On Tue, 2024-02-06 at 17:30 -0600, Bjorn Helgaas wrote:
> On Tue, Feb 06, 2024 at 01:25:29PM -0800, David E. Box wrote:
> > On Mon, 2024-02-05 at 15:05 -0800, David E. Box wrote:
> > > On Mon, 2024-02-05 at 16:42 -0600, Bjorn Helgaas wrote:
> > > > On Mon, Feb 05, 2024 at 11:37:16AM -0800, David E. Box wrote:
> > > > > On Fri, 2024-02-02 at 18:05 -0600, Bjorn Helgaas wrote:
> > > > > > On Fri, Feb 02, 2024 at 03:11:12PM +0800, Jian-Hong Pan wrote:
> > > > > ...
> > > >
> > > > > > > @@ -775,6 +773,14 @@ static int vmd_pm_enable_quirk(struct pci_dev
> > > > > > > *pdev,
> > > > > > > void *userdata)
> > > > > > >         pci_write_config_dword(pdev, pos + PCI_LTR_MAX_SNOOP_LAT,
> > > > > > > ltr_reg);
> > > > > > >         pci_info(pdev, "VMD: Default LTR value set by driver\n");
> > > > > >
> > > > > > You're not changing this part, and I don't understand exactly how
> > > > > > LTR
> > > > > > works, but it makes me a little bit queasy to read "set the LTR
> > > > > > value
> > > > > > to the maximum required to allow the deepest power management
> > > > > > savings" and then we set the max snoop values to a fixed constant.
> > > > > >
> > > > > > I don't think the goal is to "allow the deepest power savings"; I
> > > > > > think it's to enable L1.2 *when the device has enough buffering to
> > > > > > absorb L1.2 entry/exit latencies*.
> > > > > >
> > > > > > The spec (PCIe r6.0, sec 7.8.2.2) says "Software should set this to
> > > > > > the platform's maximum supported latency or less," so it seems like
> > > > > > that value must be platform-dependent, not fixed.
> > > > > >
> > > > > > And I assume the "_DSM for Latency Tolerance Reporting" is part of
> > > > > > the
> > > > > > way to get those platform-dependent values, but Linux doesn't
> > > > > > actually
> > > > > > use that yet.
> > > > >
> > > > > This may indeed be the best way but we need to double check with our
> > > > > BIOS folks.  AFAIK BIOS writes the LTR values directly so there
> > > > > hasn't been a need to use this _DSM. But under VMD the ports are
> > > > > hidden from BIOS which is why we added it here.
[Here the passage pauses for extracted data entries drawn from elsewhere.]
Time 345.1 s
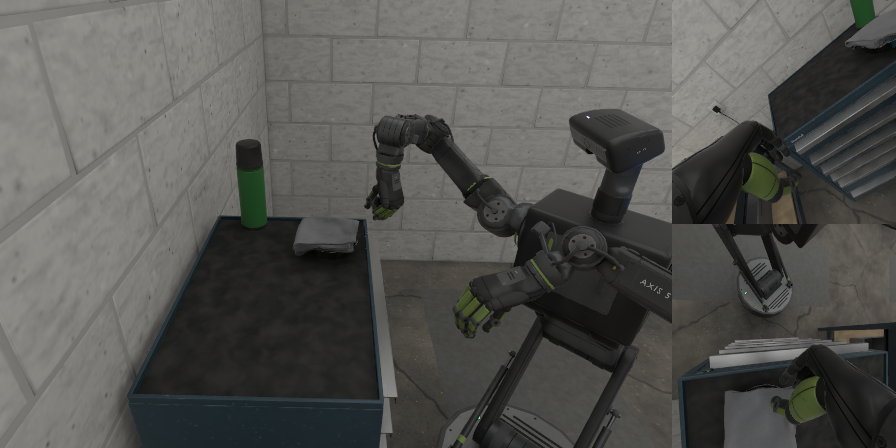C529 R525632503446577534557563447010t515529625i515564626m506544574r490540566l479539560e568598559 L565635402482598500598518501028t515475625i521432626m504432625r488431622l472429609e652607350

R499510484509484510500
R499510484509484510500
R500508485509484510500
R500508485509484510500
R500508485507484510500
I've brought up the
> > > > > question internally to find out how Windows handles the DSM and to
> > > > > get a recommendation from our firmware leads.
> > > >
> > > > We want Linux to be able to program LTR itself, don't we?  We
> > > > shouldn't have to rely on firmware to do it.  If Linux can't do
> > > > it, hot-added devices aren't going to be able to use L1.2,
> > > > right?
> > >
> > > Agreed. We just want to make sure we are not conflicting with what
> > > BIOS may be doing.
> >
> > So the feedback is to run the _DSM and just overwrite any BIOS
> > values. Looking up the _DSM I saw there was an attempt to upstream
> > this 4 years ago [1]. I'm not sure why the effort stalled but we can
> > pick up this work again.
> >
> > https://patchwork.kernel.org/project/linux-pci/patch/20201015080311.7811-1-puranjay12@xxxxxxxxx/
>
> There was a PCI SIG discussion about this a few years ago that never
> really seemed to get resolved:
> https://members.pcisig.com/wg/PCIe-Protocol/mail/thread/35064
>
> Unfortunately that discussion is not public, but the summary is:
>
>   Q: How is the LTR_L1.2_THRESHOLD value determined?
>
>      PCIe r5.0, sec 5.5.4, says the same value must be programmed into
>      both Ports.
>
>      A: As noted in sec 5.5.4, the value is determined primarily by
>         the amount of time it will take to re-establish the common
>         mode bias on the AC coupling caps, and it is assumed that the
>         BIOS knows this.
>
>   Q: How are the LTR Max Snoop values determined?
>
>      PCI Firmware r3.3, sec 4.6.6, says the LTR _DSM reports the max
>      values for each Downstream Port embedded in the platform, and the
>      OS should calculate latencies along the path between each
>      Downstream Port and any Upstream Port (Switch Upstream Port or
>      Endpoint).
>
>      Of course, Switches not embedded in the platform (e.g., external
>      Thunderbolt hierarchies) will not have this _DSM, but I assume
>      they should contribute to this sum?
>
>      A: The fundamental problem is that there is no practical way for
>         software to discover the AC coupling capacitor sizes and
>         common mode bias circuit impedance.
>
>         Software could compute conservative values, but they would
>         likely be 10x worse than typical, so the L1.2 exit latency
>         would be significantly longer than actually required to be.
>
>         The interoperability issues here were understood when
>         designing L1 Substates, but no viable solution was found.
>
> So the main reason Puranjay's work got stalled is that I didn't feel
> confident enough that we understood how to do this, especially for
> external devices.
>
> It would be great if somebody *did* feel confident about interpreting
> and implementing all this.

As it is BIOS (at least Intel BIOS) is already writing the maximum allowed LTR
value on Upstream Ports that have it set to 0. So we can't do any worse if we
write the BIOS provided _DSM value for all Upstream Ports, including external
devices. Sounds like the worst case scenario is that devices take longer than
needed to exit L1.2 (I'm still asking about this detail). But I think this is
better than not programming the LTR at all which could prevent the platform from
power gating they very resources that LTR is meant to help manage.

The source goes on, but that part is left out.